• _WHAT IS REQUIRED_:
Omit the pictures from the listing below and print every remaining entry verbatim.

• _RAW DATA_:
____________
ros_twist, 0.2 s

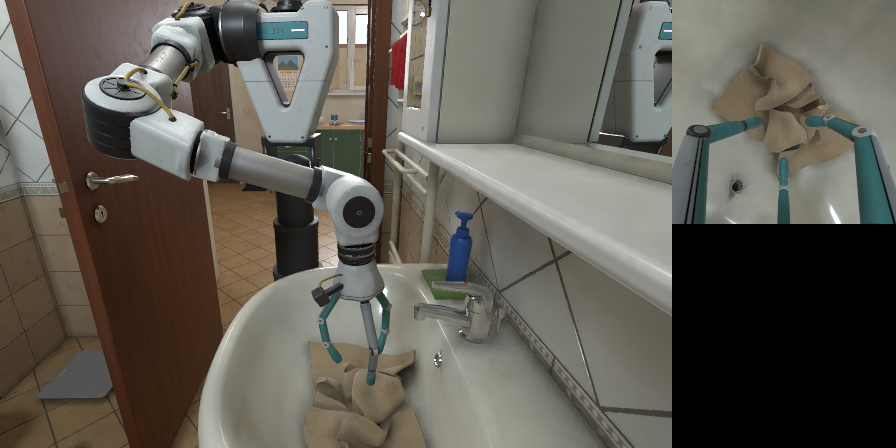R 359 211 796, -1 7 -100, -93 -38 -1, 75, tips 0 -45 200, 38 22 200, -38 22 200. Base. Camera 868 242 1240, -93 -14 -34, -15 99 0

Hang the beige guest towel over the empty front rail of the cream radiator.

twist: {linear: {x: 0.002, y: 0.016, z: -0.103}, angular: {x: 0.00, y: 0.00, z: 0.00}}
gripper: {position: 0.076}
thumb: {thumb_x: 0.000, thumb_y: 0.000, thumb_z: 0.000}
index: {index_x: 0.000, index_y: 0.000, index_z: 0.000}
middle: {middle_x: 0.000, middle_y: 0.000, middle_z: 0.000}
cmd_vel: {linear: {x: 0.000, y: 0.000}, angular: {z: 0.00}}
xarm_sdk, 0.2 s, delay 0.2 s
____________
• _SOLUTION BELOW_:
ros_twist, 0.2 s

R 359 211 796, -1 7 -100, -93 -38 -1, 75, tips 0 -45 200, 38 22 200, -38 22 200. Base. Camera 868 242 1240, -93 -14 -34, -15 99 0

Hang the beige guest towel over the empty front rail of the cream radiator.

twist: {linear: {x: 0.002, y: 0.016, z: -0.103}, angular: {x: 0.00, y: 0.00, z: 0.00}}
gripper: {position: 0.076}
thumb: {thumb_x: 0.000, thumb_y: 0.000, thumb_z: 0.000}
index: {index_x: 0.000, index_y: 0.000, index_z: 0.000}
middle: {middle_x: 0.000, middle_y: 0.000, middle_z: 0.000}
cmd_vel: {linear: {x: 0.000, y: 0.000}, angular: {z: 0.00}}
xarm_sdk, 0.2 s, delay 0.2 s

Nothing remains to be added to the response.